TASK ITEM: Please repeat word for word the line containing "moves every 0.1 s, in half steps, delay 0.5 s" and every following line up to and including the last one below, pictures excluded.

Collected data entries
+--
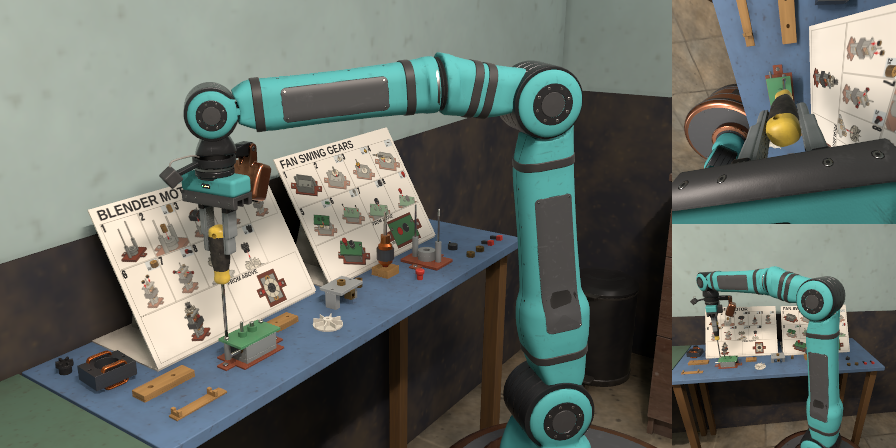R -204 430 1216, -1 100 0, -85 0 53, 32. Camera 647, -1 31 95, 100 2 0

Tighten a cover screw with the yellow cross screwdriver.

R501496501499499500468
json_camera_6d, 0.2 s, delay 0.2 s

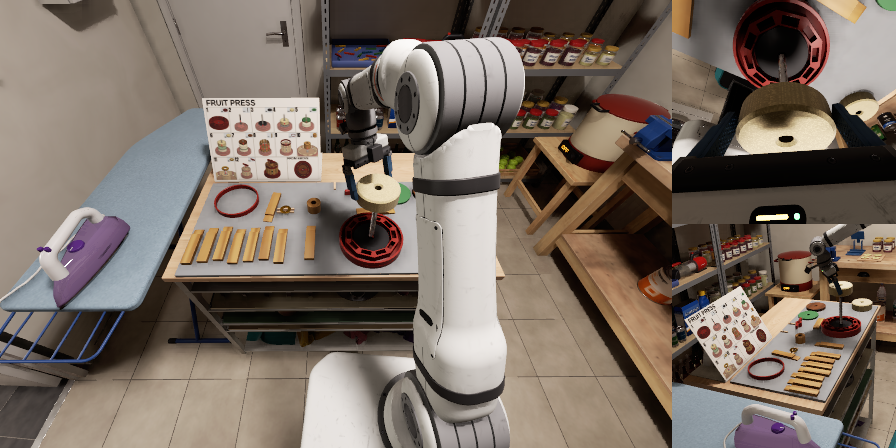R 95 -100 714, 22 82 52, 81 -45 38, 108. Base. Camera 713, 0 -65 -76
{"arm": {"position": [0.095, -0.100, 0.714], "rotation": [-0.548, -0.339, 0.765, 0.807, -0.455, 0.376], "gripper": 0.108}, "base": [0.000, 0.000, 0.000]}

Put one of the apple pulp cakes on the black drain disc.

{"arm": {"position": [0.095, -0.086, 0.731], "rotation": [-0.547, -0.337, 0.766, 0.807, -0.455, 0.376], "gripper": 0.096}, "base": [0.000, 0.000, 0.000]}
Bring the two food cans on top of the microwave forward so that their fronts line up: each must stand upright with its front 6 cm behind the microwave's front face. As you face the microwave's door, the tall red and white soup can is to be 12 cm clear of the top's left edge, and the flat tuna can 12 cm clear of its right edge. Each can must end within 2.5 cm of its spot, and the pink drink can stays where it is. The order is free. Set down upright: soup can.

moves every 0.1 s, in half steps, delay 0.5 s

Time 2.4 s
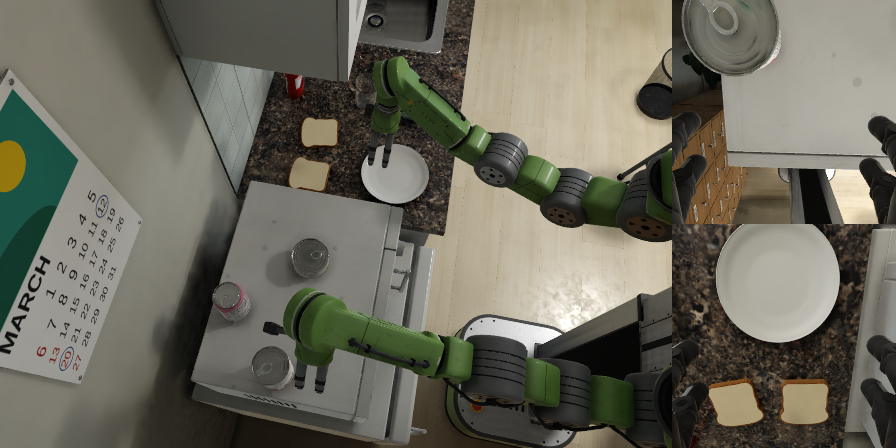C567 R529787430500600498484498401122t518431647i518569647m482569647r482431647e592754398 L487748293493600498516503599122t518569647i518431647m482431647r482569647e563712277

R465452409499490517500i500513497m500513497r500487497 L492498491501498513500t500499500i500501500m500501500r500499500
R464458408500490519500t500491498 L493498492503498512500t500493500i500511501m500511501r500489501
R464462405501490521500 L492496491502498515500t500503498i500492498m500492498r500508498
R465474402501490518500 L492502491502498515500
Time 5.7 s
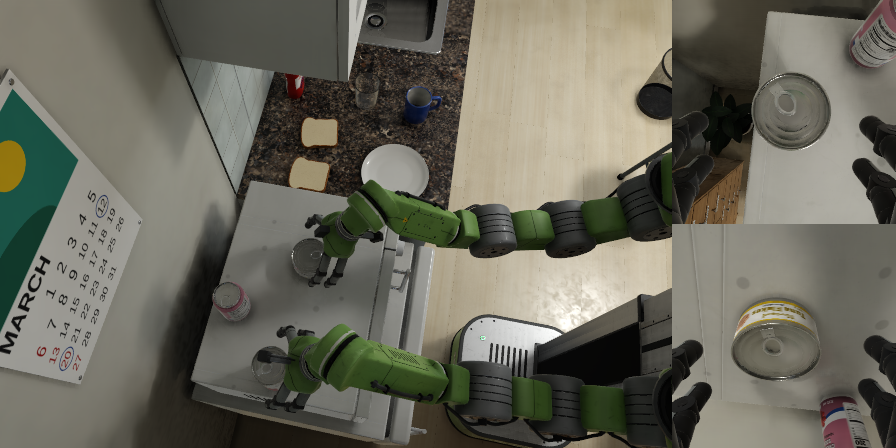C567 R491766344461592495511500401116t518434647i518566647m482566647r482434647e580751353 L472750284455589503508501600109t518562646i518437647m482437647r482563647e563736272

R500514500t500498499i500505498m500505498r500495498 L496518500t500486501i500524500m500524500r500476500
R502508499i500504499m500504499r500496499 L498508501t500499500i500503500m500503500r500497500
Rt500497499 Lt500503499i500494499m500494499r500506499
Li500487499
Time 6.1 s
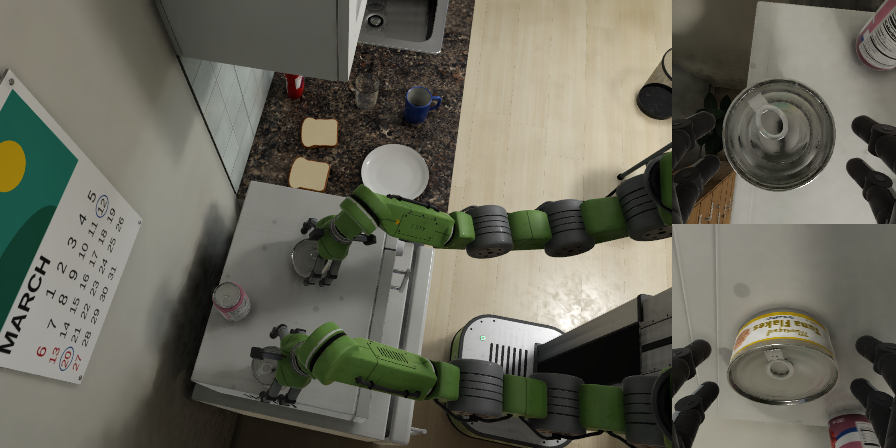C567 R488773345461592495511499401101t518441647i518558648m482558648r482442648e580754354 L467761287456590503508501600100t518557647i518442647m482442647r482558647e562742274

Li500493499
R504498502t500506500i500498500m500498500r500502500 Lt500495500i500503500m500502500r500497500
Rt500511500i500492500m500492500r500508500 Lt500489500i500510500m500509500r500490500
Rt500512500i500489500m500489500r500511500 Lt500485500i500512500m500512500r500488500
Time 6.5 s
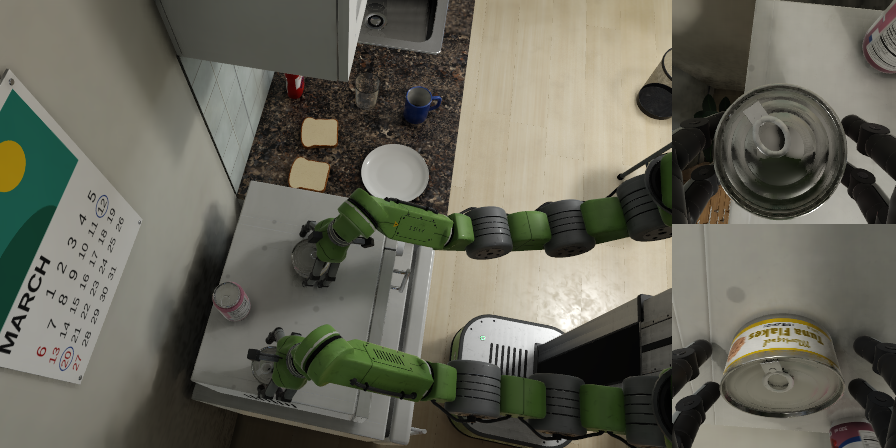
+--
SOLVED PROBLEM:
moves every 0.1 s, in half steps, delay 0.5 s

Time 2.4 s
C567 R529787430500600498484498401122t518431647i518569647m482569647r482431647e592754398 L487748293493600498516503599122t518569647i518431647m482431647r482569647e563712277

R465452409499490517500i500513497m500513497r500487497 L492498491501498513500t500499500i500501500m500501500r500499500
R464458408500490519500t500491498 L493498492503498512500t500493500i500511501m500511501r500489501
R464462405501490521500 L492496491502498515500t500503498i500492498m500492498r500508498
R465474402501490518500 L492502491502498515500
Time 5.7 s
C567 R491766344461592495511500401116t518434647i518566647m482566647r482434647e580751353 L472750284455589503508501600109t518562646i518437647m482437647r482563647e563736272

R500514500t500498499i500505498m500505498r500495498 L496518500t500486501i500524500m500524500r500476500
R502508499i500504499m500504499r500496499 L498508501t500499500i500503500m500503500r500497500
Rt500497499 Lt500503499i500494499m500494499r500506499
Li500487499
Time 6.1 s
C567 R488773345461592495511499401101t518441647i518558648m482558648r482442648e580754354 L467761287456590503508501600100t518557647i518442647m482442647r482558647e562742274

Li500493499
R504498502t500506500i500498500m500498500r500502500 Lt500495500i500503500m500502500r500497500
Rt500511500i500492500m500492500r500508500 Lt500489500i500510500m500509500r500490500
Rt500512500i500489500m500489500r500511500 Lt500485500i500512500m500512500r500488500
Time 6.5 s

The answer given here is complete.